Dispersion strengthened copper alloys have been produced by following a powder metallurgy route that have consisted of milling copper and yttrium acetate powders in a planetary ball milling and subsequently sintering by hot isostatic pressing (HIP). In order to increase the degree of densification of the materials, they were subjected to a thermal treatment in vacuum and to a hot rolling process at 1173 K. The decomposition of the yttrium acetate during the thermal treatments resulted in the formation of voids, with a loss of densification that could not be satisfactorily improved with the hot rolling processing.

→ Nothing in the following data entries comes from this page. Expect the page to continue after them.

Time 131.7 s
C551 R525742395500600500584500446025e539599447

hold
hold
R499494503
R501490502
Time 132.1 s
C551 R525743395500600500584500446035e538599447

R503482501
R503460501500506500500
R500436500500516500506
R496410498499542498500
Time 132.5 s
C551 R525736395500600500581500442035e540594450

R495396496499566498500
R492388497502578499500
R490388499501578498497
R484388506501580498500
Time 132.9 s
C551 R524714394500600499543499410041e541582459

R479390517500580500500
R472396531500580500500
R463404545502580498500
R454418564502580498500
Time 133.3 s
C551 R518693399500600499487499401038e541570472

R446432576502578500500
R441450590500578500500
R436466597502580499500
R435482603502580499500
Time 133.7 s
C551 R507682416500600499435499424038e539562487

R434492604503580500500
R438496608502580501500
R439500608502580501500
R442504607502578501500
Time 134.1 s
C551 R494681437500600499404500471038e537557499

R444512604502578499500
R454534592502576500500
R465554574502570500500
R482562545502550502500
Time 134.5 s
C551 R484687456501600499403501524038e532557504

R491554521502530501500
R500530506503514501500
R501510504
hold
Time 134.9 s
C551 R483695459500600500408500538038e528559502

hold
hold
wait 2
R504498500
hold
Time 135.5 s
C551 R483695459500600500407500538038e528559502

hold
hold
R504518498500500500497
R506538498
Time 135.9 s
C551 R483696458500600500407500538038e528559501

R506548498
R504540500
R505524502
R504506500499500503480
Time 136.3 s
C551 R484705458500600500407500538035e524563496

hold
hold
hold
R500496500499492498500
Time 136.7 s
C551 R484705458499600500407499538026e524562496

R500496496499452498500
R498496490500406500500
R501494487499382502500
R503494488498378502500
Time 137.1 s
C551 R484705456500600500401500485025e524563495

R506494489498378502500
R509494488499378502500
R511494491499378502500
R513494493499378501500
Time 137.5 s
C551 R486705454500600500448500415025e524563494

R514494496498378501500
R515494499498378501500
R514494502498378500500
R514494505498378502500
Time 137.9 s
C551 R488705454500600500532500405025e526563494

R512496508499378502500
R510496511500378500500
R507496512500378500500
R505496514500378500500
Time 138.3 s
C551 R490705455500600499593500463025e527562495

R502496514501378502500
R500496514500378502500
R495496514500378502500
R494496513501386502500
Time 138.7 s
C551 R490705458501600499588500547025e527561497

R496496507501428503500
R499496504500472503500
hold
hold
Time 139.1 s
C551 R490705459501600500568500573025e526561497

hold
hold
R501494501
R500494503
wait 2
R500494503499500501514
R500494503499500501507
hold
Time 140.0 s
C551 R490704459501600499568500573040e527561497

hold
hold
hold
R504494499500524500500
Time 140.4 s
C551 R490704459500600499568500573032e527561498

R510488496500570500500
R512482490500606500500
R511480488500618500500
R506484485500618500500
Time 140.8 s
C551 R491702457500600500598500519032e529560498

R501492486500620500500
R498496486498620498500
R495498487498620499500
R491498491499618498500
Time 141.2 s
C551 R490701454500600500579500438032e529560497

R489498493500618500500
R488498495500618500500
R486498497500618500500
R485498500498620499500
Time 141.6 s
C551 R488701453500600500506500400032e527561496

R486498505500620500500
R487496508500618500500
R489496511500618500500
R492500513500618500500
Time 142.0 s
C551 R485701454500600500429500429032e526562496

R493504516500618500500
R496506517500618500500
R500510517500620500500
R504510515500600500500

The microstructure and the mechanical and thermal properties of the alloys were analyzed by scanning electron microscopy, electron backscattering diffraction, micro and nanohardness measurements, and compression tests and thermal conductivity measurements, both in the range 300–780 K. The best mechanical properties were obtained for the as-HIP material, with a mean grain size of 0.3 ± 0.3 μm and a yield strength value at room temperature of 520 MPa. In contrast, the material with the highest thermal conductivity for the entire range of temperature was found to be the alloy thermal treated in vacuum at 1273 K and later subjected to the hot rolling processing. The different microstructural characteristics of the alloys such as grain size, defects present in the grains and size of voids seems to be responsible of the differences on their thermal conductivity values.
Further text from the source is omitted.